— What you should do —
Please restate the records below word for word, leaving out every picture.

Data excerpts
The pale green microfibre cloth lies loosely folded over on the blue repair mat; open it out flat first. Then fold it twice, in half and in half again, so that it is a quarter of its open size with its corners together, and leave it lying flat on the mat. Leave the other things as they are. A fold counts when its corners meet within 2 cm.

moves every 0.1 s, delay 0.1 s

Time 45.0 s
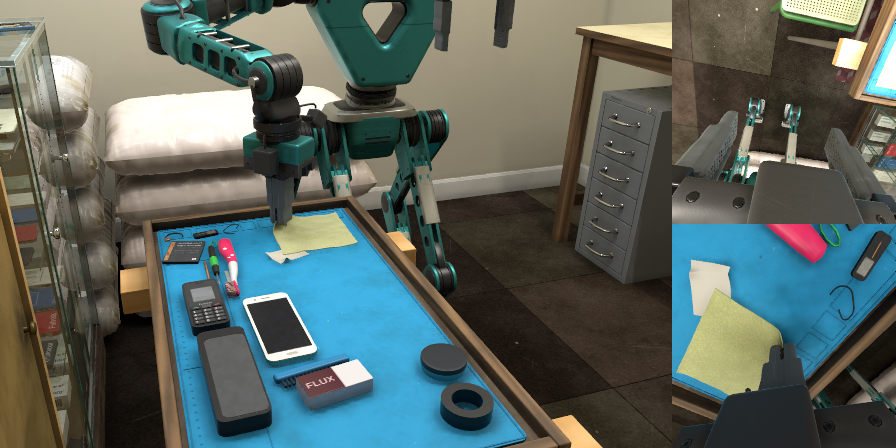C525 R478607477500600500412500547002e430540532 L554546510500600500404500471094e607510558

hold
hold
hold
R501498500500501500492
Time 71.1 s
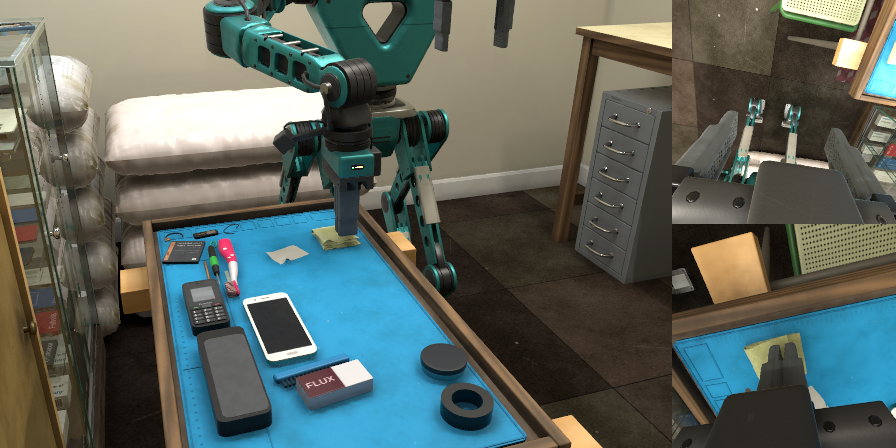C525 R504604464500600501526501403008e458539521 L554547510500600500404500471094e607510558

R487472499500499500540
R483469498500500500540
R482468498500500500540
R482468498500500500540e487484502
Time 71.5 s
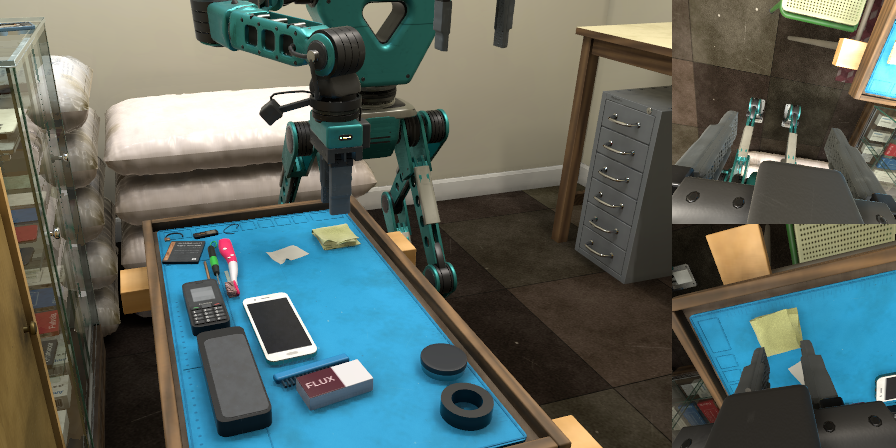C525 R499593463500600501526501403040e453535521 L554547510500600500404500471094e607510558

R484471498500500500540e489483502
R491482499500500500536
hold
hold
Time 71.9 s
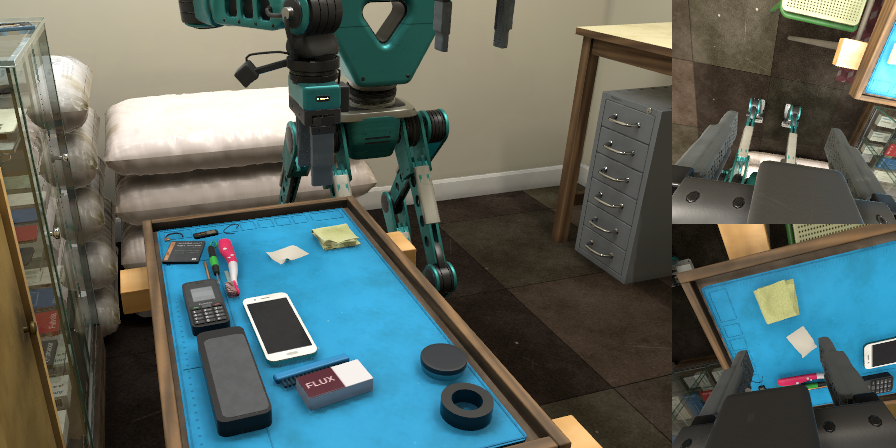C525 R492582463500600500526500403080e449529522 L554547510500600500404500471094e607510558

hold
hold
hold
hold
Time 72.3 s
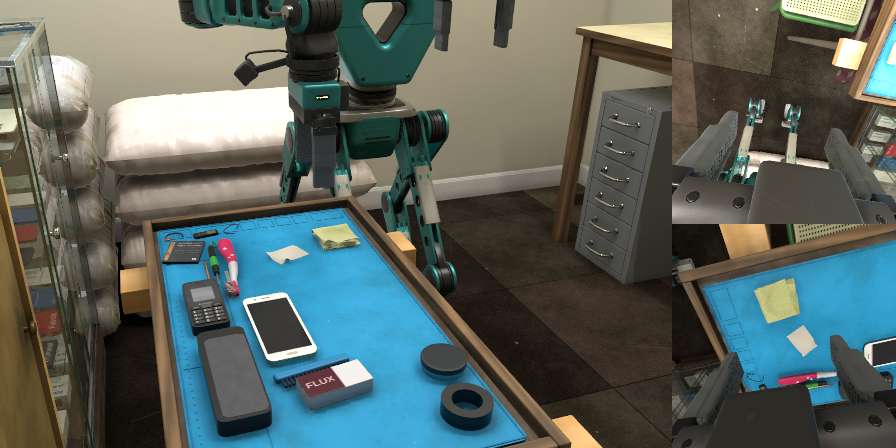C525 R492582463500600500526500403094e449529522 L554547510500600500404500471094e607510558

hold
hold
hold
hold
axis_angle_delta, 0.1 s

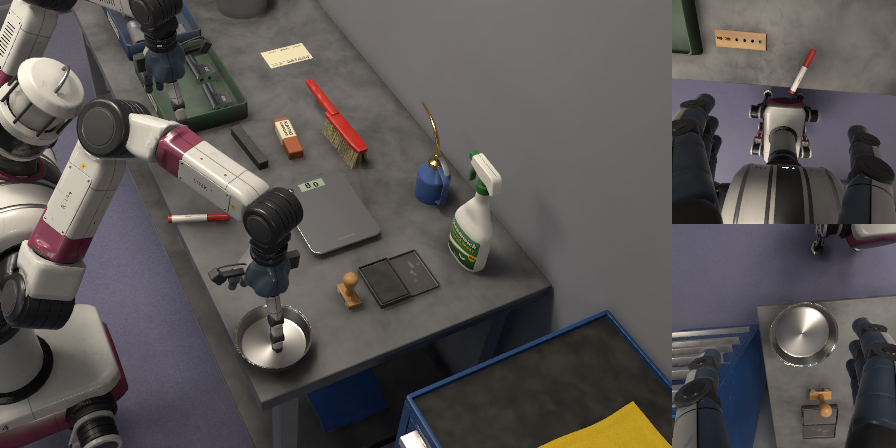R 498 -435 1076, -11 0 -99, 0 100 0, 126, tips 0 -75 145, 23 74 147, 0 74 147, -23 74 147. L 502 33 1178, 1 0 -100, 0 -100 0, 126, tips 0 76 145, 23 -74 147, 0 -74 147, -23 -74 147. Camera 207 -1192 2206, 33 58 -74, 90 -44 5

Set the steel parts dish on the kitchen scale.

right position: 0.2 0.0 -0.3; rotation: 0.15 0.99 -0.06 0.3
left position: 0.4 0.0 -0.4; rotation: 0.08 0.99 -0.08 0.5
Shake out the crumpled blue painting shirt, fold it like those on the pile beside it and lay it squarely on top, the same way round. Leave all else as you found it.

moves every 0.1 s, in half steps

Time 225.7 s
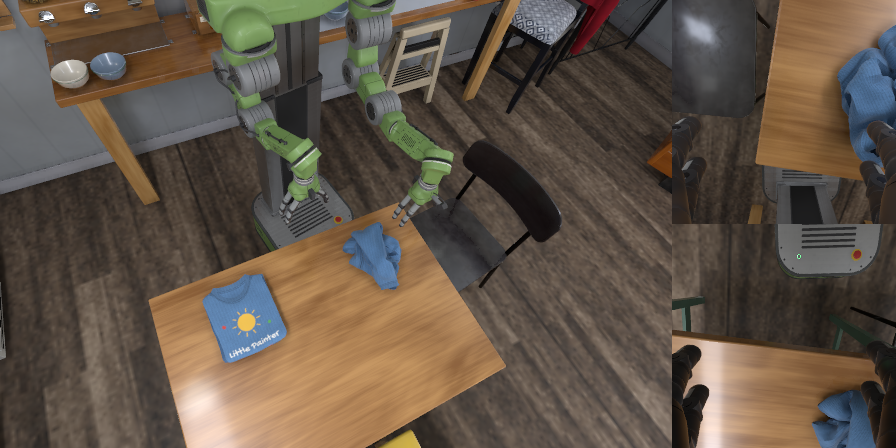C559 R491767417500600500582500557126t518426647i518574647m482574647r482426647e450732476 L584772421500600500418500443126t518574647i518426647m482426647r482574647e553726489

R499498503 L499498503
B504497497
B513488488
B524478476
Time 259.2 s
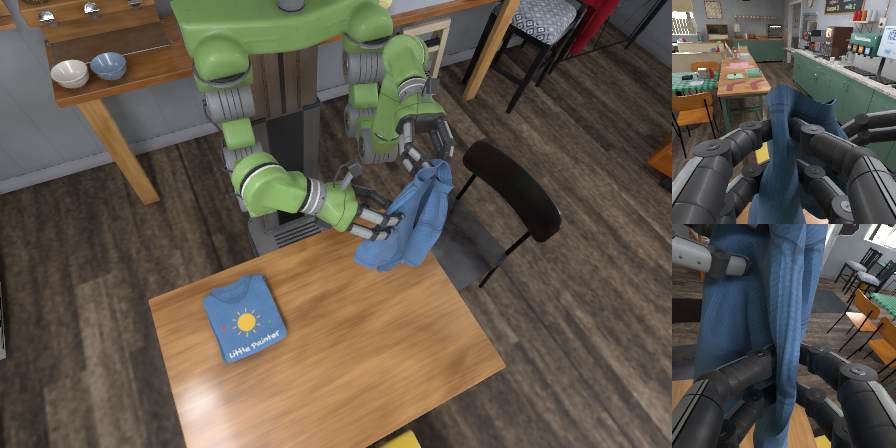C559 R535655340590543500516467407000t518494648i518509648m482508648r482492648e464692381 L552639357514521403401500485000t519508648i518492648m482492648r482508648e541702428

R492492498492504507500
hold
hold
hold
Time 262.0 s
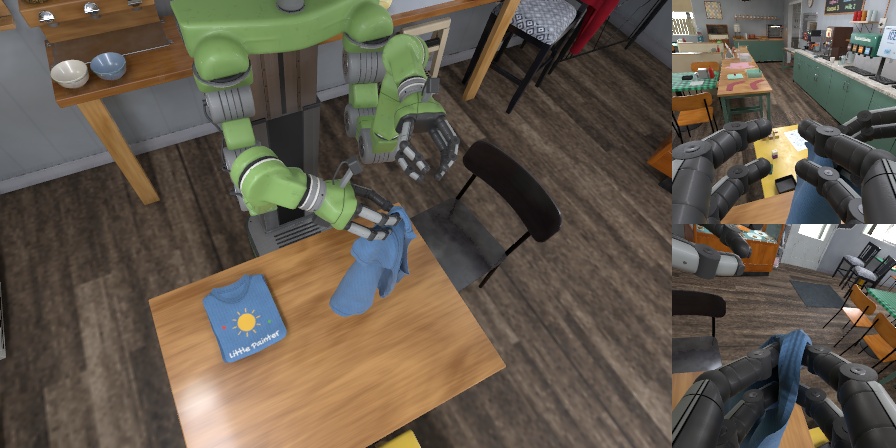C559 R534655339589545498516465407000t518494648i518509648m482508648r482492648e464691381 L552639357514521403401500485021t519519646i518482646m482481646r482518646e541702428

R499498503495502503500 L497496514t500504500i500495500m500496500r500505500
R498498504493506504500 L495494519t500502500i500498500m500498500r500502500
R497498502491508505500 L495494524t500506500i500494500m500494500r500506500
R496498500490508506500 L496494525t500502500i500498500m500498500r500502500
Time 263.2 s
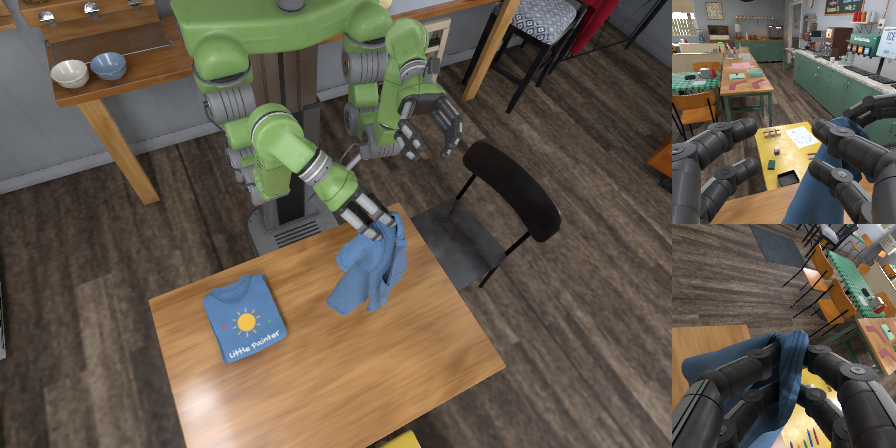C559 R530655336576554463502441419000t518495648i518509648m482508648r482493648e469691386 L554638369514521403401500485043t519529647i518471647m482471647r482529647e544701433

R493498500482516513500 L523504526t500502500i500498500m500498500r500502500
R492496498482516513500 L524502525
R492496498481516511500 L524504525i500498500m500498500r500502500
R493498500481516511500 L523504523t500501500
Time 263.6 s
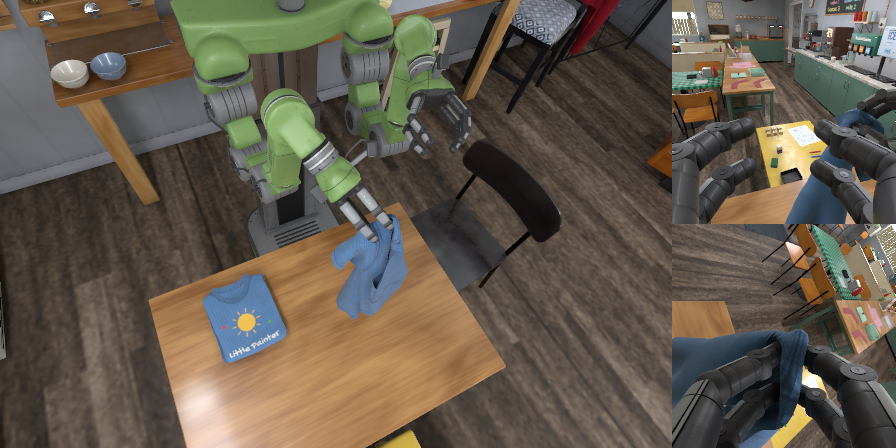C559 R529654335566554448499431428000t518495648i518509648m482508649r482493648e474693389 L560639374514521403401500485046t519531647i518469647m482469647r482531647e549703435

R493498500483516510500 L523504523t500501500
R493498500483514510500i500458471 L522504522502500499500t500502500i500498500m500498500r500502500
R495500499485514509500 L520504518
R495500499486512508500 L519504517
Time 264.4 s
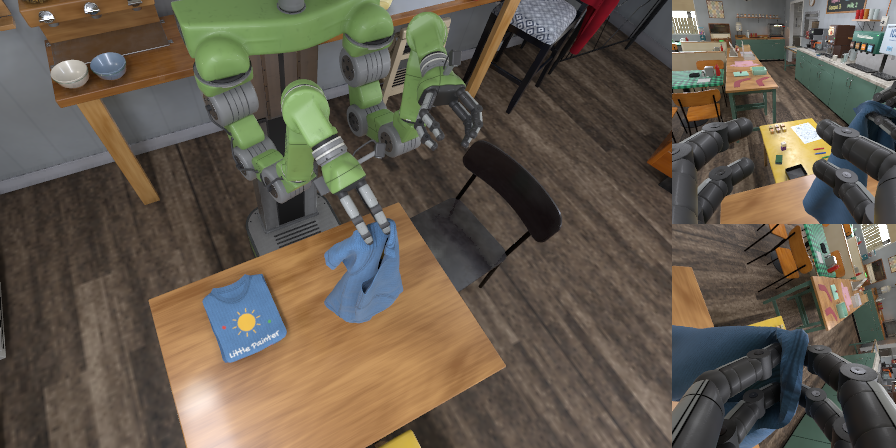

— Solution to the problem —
The pale green microfibre cloth lies loosely folded over on the blue repair mat; open it out flat first. Then fold it twice, in half and in half again, so that it is a quarter of its open size with its corners together, and leave it lying flat on the mat. Leave the other things as they are. A fold counts when its corners meet within 2 cm.

moves every 0.1 s, delay 0.1 s

Time 45.0 s
C525 R478607477500600500412500547002e430540532 L554546510500600500404500471094e607510558

hold
hold
hold
R501498500500501500492
Time 71.1 s
C525 R504604464500600501526501403008e458539521 L554547510500600500404500471094e607510558

R487472499500499500540
R483469498500500500540
R482468498500500500540
R482468498500500500540e487484502
Time 71.5 s
C525 R499593463500600501526501403040e453535521 L554547510500600500404500471094e607510558

R484471498500500500540e489483502
R491482499500500500536
hold
hold
Time 71.9 s
C525 R492582463500600500526500403080e449529522 L554547510500600500404500471094e607510558

hold
hold
hold
hold
Time 72.3 s
C525 R492582463500600500526500403094e449529522 L554547510500600500404500471094e607510558

hold
hold
hold
hold
axis_angle_delta, 0.1 s

R 498 -435 1076, -11 0 -99, 0 100 0, 126, tips 0 -75 145, 23 74 147, 0 74 147, -23 74 147. L 502 33 1178, 1 0 -100, 0 -100 0, 126, tips 0 76 145, 23 -74 147, 0 -74 147, -23 -74 147. Camera 207 -1192 2206, 33 58 -74, 90 -44 5

Set the steel parts dish on the kitchen scale.

right position: 0.2 0.0 -0.3; rotation: 0.15 0.99 -0.06 0.3
left position: 0.4 0.0 -0.4; rotation: 0.08 0.99 -0.08 0.5
Shake out the crumpled blue painting shirt, fold it like those on the pile beside it and lay it squarely on top, the same way round. Leave all else as you found it.

moves every 0.1 s, in half steps

Time 225.7 s
C559 R491767417500600500582500557126t518426647i518574647m482574647r482426647e450732476 L584772421500600500418500443126t518574647i518426647m482426647r482574647e553726489

R499498503 L499498503
B504497497
B513488488
B524478476
Time 259.2 s
C559 R535655340590543500516467407000t518494648i518509648m482508648r482492648e464692381 L552639357514521403401500485000t519508648i518492648m482492648r482508648e541702428

R492492498492504507500
hold
hold
hold
Time 262.0 s
C559 R534655339589545498516465407000t518494648i518509648m482508648r482492648e464691381 L552639357514521403401500485021t519519646i518482646m482481646r482518646e541702428

R499498503495502503500 L497496514t500504500i500495500m500496500r500505500
R498498504493506504500 L495494519t500502500i500498500m500498500r500502500
R497498502491508505500 L495494524t500506500i500494500m500494500r500506500
R496498500490508506500 L496494525t500502500i500498500m500498500r500502500
Time 263.2 s
C559 R530655336576554463502441419000t518495648i518509648m482508648r482493648e469691386 L554638369514521403401500485043t519529647i518471647m482471647r482529647e544701433

R493498500482516513500 L523504526t500502500i500498500m500498500r500502500
R492496498482516513500 L524502525
R492496498481516511500 L524504525i500498500m500498500r500502500
R493498500481516511500 L523504523t500501500
Time 263.6 s
C559 R529654335566554448499431428000t518495648i518509648m482508649r482493648e474693389 L560639374514521403401500485046t519531647i518469647m482469647r482531647e549703435

R493498500483516510500 L523504523t500501500
R493498500483514510500i500458471 L522504522502500499500t500502500i500498500m500498500r500502500
R495500499485514509500 L520504518
R495500499486512508500 L519504517
Time 264.4 s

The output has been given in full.